I agree with the legal principles enunciated in the majority opinion: That parents, by virtue of the patria potestas, should have their unemancipated legitimate children under their care, maintaining them, educating them, and instructing them in proportion to their means, and representing them in all actions which may redound to their benefit. (Arts. 154 and 155 of the Civil Code.) But the Civil Code itself authorizes the courts to deprive parents of their parental authority, or to suspend its exercise if they treat their children with excessive cruelty, or if they give them orders and advices or set them examples tending to corrupt them. (Art. 171 of the Civil Code.) And I believe that within the meaning of excessively cruel treatment is included that which the petitioners have meted out to their daughter, interfering with her personal liberty, to use the language of the trial judge, by inducing her to make a cruel sacrifice, insisting that she marry a man whom she does not care for, and even against her will; to which might be added, inflicting upon her by their attempts a moral pain far more cruel than a physical pain. The majority opinion itself says that, "when the means employed by parents to make their unemancipated minor children marry against their will is such as bring about moral or physical sufferings, the intervention of the courts to deprive such parents of patria potestas and the custody of said children will be justified." Well, this is precisely the case before us. The parents not only refused to give their consent to the marriage of their daughter Felicisima to her fiance, Ambrosio Daza, but induced her to apply for permission to the justice of the peace to marry a man she does not care for, Exhibit D; and not only that, the parents denounced the daughter in the justice of the peace court of Lucban for disobedience, under article 588 of the Penal Code, and also denounced Ambrosio Daza for the alleged crime of abduction with consent, because he had eloped with Felicisima to marry her. It is argued that there is no proof that if the parents have in the past treated their daughter with some harshness, they will continue to do so; but it seems plain to me that their very insistence upon holding their daughter under their custody, notwithstanding her present circumstances, strongly supports the conclusion of the trial judge.
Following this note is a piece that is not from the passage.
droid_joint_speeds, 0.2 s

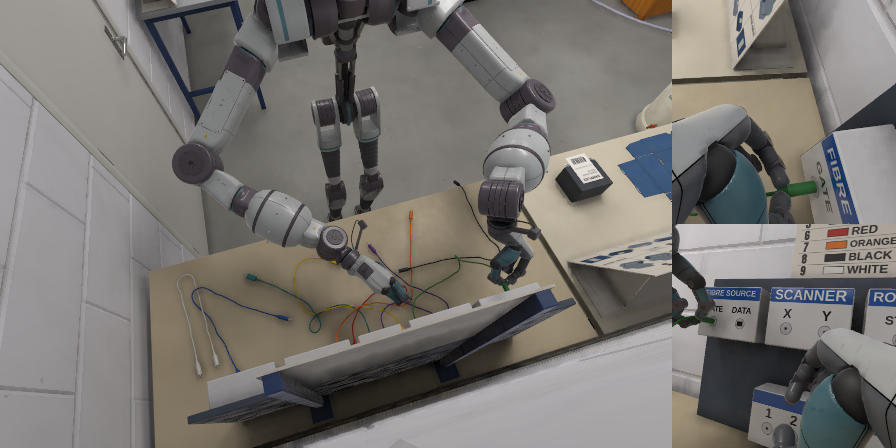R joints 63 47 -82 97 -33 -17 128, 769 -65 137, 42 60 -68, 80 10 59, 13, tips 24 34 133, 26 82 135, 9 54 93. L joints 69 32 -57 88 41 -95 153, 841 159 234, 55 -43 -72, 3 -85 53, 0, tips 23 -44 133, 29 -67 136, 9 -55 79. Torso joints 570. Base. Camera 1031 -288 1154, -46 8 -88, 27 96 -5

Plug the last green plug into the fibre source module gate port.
I also agree with the majority that parents are the natural guardians of their unemancipated minor children according to section 553 of the Code of Civil Procedure; but this same section authorizes the court to disregard the order of preference established in the Code and to appoint another competent person as guardian of the person or property of the minor, or both, as the interests of the minor may require. That is to say, when the court deems it proper to appoint as guardian of the minor a person other than the minor's parents, the minor's interests should be considered. In the present case, and from my point of view, it is to the interest of Felicisima, for obvious reasons, sons, that the proposed Filomena Dator should be appointed her guardian, with the consent of counsel for the petitioners.
By virtue of the foregoing, I am of opinion that the respondent justice of the peace, Leopoldo Gaela, is not unlawfully detaining Felicisima Salvaña to deprive her of liberty, nor has he prevented the petitioners from exercising their legal custody of their daughter (see. 525, Code of Civil Procedure), and therefore, the judgment appealed from should be affirmed.
Avanceña, Street and Ostrand, JJ., concur.